Will We Learn from History — And What Will Soon Be History?

The behavioral finance theorists tell us that which echo sounds and which outcome occurs is more obvious in hindsight than to anyone in real time. As Daniel Kahneman writes (in Thinking Fast and Slow):

The core of hindsight bias is that we believe we understand the past, which implies the future should also be knowable; but in fact we understand the past less than we believe we do – compelling narratives foster an illusion of inevitability; but no such story can include the myriad of events that would have caused a different outcome .

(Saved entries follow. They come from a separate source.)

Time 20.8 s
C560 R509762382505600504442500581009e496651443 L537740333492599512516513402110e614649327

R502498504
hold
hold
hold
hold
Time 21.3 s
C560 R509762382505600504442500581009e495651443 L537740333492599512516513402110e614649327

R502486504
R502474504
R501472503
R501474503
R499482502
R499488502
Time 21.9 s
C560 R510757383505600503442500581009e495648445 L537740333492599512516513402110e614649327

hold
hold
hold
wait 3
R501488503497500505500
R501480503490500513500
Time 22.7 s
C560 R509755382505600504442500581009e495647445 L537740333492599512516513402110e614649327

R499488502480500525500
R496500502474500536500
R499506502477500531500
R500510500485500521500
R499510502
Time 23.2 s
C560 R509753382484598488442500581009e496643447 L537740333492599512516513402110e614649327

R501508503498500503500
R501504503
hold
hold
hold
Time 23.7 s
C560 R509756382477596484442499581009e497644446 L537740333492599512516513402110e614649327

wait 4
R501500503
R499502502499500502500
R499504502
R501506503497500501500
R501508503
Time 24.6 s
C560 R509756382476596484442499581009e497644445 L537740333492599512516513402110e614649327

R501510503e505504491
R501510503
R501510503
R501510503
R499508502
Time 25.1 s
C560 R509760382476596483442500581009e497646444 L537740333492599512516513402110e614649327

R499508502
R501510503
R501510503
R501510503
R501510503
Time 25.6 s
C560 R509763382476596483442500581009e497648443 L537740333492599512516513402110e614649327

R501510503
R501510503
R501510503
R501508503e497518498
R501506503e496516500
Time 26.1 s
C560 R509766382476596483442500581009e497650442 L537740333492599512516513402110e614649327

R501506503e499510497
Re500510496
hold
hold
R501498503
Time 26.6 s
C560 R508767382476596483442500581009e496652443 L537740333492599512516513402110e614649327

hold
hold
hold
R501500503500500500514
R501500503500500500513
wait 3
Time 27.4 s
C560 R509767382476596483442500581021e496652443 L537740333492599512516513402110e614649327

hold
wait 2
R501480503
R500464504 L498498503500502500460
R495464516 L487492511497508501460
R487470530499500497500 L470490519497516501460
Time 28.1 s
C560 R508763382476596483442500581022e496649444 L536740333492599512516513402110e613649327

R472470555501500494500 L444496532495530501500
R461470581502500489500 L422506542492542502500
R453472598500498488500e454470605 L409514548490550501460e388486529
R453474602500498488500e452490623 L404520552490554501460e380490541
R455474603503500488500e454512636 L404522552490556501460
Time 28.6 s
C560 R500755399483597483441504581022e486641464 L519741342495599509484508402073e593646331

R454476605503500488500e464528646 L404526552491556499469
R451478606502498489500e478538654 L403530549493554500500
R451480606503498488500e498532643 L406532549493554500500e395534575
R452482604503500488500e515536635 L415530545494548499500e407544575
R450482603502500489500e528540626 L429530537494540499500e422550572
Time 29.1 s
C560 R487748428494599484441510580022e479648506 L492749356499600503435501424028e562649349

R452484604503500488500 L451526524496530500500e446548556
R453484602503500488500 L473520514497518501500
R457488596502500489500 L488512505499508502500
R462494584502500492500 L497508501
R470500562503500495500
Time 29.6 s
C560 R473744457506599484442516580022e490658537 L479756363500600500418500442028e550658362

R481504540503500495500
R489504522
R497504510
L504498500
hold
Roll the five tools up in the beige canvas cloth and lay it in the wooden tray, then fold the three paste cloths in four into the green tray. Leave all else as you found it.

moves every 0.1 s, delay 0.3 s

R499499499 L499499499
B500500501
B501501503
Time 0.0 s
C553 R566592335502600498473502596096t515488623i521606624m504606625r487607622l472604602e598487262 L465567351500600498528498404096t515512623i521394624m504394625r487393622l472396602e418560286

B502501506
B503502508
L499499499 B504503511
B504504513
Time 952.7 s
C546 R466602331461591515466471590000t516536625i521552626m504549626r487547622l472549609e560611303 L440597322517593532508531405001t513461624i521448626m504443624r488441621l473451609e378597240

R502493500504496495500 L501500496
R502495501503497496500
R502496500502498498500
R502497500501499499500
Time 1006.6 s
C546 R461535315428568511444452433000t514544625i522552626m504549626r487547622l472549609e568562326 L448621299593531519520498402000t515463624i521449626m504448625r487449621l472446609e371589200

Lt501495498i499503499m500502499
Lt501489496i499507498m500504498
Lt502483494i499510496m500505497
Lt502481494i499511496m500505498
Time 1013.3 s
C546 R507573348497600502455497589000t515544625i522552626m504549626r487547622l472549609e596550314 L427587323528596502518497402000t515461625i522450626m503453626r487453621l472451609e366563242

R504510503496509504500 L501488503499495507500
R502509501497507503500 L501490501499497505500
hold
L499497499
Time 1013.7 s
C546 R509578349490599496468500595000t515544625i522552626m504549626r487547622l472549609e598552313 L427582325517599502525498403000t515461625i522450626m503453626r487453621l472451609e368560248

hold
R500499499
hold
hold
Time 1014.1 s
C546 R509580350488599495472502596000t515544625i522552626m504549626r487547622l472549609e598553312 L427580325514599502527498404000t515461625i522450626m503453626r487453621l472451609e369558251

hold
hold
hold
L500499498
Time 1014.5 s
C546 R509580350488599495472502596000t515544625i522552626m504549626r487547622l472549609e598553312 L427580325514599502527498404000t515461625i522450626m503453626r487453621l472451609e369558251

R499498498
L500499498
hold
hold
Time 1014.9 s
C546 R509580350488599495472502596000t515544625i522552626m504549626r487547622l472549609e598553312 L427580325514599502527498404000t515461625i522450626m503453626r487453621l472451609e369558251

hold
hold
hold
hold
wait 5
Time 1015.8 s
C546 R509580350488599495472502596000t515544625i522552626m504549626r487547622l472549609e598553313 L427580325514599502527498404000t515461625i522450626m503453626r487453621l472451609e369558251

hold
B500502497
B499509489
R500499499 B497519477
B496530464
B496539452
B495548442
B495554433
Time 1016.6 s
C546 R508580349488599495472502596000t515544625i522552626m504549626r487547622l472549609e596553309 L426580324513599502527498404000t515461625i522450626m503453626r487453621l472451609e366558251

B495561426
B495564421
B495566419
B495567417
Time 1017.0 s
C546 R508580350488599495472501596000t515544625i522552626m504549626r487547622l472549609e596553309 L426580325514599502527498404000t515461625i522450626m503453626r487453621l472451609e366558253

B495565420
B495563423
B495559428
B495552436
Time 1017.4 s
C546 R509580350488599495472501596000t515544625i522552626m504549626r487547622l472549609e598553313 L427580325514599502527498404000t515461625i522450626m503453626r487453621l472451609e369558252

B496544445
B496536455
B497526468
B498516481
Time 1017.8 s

Whichever historical echo turns out to be loudest as the Great Monetary Inflation of 2011-18 enters its late dangerous phase.  Whether we’re looking at 1927-9, 1930-3, or 1937-8, the story will seem obvious in retrospect, at least according to skilled narrators. There may be competing narratives about these events — even decades into the future, just as there still are today about each of the above mentioned episodes. Even today, the Austrian School, the Keynesians, and the monetarists, all tell very different historical narratives and the weight of evidence has not knocked out any of these competitors in the popular imagination.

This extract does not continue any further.